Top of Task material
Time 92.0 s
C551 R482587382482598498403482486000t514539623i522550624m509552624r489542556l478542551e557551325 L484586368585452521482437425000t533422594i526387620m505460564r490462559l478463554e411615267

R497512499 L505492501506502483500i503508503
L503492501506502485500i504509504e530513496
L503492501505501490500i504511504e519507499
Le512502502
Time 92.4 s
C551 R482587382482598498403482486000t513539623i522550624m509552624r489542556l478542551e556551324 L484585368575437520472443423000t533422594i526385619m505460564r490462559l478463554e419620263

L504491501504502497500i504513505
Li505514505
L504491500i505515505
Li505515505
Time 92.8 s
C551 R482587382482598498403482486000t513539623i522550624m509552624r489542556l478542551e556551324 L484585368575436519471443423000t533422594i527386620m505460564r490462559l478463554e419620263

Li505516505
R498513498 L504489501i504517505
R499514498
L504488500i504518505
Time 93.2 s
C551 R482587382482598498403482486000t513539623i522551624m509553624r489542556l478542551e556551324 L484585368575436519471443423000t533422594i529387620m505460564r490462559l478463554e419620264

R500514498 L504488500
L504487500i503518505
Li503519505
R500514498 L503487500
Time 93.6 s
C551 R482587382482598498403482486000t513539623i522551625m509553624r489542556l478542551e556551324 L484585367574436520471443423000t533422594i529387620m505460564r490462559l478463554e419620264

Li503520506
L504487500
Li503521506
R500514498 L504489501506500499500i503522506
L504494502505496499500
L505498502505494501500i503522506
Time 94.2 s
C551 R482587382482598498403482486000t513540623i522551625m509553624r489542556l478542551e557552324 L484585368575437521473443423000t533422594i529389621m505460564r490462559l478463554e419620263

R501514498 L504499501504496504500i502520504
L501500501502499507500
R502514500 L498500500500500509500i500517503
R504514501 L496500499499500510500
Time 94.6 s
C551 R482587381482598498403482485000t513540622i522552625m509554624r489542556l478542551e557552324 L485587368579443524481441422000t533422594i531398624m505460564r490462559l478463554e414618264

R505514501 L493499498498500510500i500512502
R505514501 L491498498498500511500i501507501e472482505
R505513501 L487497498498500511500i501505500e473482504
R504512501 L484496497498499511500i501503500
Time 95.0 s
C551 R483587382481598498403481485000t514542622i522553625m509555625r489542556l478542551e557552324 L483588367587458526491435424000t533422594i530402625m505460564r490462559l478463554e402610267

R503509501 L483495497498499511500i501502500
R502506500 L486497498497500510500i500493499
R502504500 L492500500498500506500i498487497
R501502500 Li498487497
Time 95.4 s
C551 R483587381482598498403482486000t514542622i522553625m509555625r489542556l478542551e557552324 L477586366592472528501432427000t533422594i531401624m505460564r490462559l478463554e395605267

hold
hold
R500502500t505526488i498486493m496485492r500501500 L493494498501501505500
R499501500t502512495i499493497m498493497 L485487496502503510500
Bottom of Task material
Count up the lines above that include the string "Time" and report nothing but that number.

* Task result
9